Digital Health (May 2024)
An innovative technological infrastructure for managing SARS-CoV-2 data across different cohorts in compliance with General Data Protection Regulation
Abstract
Background The ORCHESTRA project, funded by the European Commission, aims to create a pan-European cohort built on existing and new large-scale population cohorts to help rapidly advance the knowledge related to the prevention of the SARS-CoV-2 infection and the management of COVID-19 and its long-term sequelae.

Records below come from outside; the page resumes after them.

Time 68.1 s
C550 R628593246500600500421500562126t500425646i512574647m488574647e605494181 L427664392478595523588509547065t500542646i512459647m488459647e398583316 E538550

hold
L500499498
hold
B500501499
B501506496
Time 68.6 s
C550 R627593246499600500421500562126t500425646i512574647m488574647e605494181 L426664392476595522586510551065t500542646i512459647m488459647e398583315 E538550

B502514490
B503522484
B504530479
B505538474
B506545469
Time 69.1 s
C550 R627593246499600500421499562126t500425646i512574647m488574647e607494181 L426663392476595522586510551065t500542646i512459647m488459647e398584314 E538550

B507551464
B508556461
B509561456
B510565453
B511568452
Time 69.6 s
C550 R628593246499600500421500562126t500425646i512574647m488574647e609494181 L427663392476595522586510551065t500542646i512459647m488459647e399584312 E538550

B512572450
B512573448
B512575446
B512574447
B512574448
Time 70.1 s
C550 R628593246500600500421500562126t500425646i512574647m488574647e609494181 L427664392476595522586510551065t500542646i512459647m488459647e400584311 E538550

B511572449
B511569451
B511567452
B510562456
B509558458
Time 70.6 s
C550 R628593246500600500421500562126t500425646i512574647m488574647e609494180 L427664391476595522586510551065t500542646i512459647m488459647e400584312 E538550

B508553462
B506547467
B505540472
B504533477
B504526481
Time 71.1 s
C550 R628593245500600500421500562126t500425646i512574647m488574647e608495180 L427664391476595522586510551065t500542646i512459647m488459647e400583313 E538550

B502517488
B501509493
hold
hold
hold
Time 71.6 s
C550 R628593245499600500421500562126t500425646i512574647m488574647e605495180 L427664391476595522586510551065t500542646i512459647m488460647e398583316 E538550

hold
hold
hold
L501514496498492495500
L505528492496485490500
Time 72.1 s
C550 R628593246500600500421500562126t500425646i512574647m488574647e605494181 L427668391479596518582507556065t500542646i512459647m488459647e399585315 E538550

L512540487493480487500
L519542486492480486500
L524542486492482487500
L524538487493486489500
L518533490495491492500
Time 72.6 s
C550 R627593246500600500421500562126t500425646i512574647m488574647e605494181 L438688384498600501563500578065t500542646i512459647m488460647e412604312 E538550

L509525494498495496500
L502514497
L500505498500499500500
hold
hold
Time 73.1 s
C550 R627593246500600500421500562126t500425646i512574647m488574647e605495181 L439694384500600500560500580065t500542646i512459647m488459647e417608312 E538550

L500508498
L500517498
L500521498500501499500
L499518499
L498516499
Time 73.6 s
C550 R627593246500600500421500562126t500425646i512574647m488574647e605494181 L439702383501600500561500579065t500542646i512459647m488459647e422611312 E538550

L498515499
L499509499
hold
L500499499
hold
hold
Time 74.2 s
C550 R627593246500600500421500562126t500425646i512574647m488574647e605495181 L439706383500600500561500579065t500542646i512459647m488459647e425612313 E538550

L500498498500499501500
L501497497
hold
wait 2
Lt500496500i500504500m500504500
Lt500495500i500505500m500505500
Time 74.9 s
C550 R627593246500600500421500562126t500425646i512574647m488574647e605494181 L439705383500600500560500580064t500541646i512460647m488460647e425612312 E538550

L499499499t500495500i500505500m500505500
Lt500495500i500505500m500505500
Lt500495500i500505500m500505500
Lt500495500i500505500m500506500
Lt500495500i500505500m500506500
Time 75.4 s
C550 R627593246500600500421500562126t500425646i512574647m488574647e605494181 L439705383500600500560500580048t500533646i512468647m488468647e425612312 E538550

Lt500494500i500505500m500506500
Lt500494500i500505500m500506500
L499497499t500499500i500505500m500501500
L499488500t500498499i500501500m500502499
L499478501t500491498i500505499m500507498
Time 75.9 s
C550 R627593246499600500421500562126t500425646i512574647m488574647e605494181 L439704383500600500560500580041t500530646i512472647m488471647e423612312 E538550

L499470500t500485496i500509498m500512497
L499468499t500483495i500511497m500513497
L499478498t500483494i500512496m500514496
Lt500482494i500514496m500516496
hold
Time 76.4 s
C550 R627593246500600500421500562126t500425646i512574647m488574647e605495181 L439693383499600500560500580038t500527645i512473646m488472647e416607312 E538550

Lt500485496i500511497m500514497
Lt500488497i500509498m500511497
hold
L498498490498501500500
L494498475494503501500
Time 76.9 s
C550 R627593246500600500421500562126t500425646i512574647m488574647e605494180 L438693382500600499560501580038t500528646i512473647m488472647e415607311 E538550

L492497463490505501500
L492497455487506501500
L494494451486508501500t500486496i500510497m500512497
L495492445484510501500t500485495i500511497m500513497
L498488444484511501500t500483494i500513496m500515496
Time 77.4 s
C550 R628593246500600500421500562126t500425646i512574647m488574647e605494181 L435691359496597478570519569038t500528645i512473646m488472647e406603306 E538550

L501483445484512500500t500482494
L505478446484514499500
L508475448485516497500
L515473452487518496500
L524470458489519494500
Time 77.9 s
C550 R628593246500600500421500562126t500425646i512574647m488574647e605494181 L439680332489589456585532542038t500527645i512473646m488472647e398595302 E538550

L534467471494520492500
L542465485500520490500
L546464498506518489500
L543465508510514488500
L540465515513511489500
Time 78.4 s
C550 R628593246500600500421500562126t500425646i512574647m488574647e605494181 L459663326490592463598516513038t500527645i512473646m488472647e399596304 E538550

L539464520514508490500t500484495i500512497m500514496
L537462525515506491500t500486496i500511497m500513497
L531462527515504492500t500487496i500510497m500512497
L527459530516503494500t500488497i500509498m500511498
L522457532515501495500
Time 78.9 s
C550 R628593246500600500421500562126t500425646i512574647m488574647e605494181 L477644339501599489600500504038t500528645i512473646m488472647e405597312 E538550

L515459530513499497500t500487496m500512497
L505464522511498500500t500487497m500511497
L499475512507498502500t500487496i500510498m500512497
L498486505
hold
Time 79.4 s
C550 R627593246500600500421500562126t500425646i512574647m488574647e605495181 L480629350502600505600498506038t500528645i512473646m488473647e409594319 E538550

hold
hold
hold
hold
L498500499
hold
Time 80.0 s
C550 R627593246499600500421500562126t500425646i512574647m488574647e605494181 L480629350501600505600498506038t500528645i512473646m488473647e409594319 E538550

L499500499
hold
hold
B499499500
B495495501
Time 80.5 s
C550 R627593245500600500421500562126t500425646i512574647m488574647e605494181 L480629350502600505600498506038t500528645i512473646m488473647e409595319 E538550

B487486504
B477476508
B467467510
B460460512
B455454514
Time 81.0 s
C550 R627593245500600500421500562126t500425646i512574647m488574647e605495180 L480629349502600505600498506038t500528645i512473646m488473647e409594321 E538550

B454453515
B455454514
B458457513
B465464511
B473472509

The integration and analysis of the very heterogeneous health data pose the challenge of building an innovative technological infrastructure as the foundation of a dedicated framework for data management that should address the regulatory requirements such as the General Data Protection Regulation (GDPR). Methods The three participating Supercomputing European Centres (CINECA - Italy, CINES - France and HLRS - Germany) designed and deployed a dedicated infrastructure to fulfil the functional requirements for data management to ensure sensitive biomedical data confidentiality/privacy, integrity, and security. Besides the technological issues, many methodological aspects have been considered: Berlin Institute of Health (BIH), Charité provided its expertise both for data protection, information security, and data harmonisation/standardisation. Results The resulting infrastructure is based on a multi-layer approach that integrates several security measures to ensure data protection. A centralised Data Collection Platform has been established in the Italian National Hub while, for the use cases in which data sharing is not possible due to privacy restrictions, a distributed approach for Federated Analysis has been considered. A Data Portal is available as a centralised point of access for non-sensitive data and results, according to findability, accessibility, interoperability, and reusability (FAIR) data principles. This technological infrastructure has been used to support significative data exchange between population cohorts and to publish important scientific results related to SARS-CoV-2. Conclusions Considering the increasing demand for data usage in accordance with the requirements of the GDPR regulations, the experience gained in the project and the infrastructure released for the ORCHESTRA project can act as a model to manage future public health threats. Other projects could benefit from the results achieved by ORCHESTRA by building upon the available standardisation of variables, design of the architecture, and process used for GDPR compliance.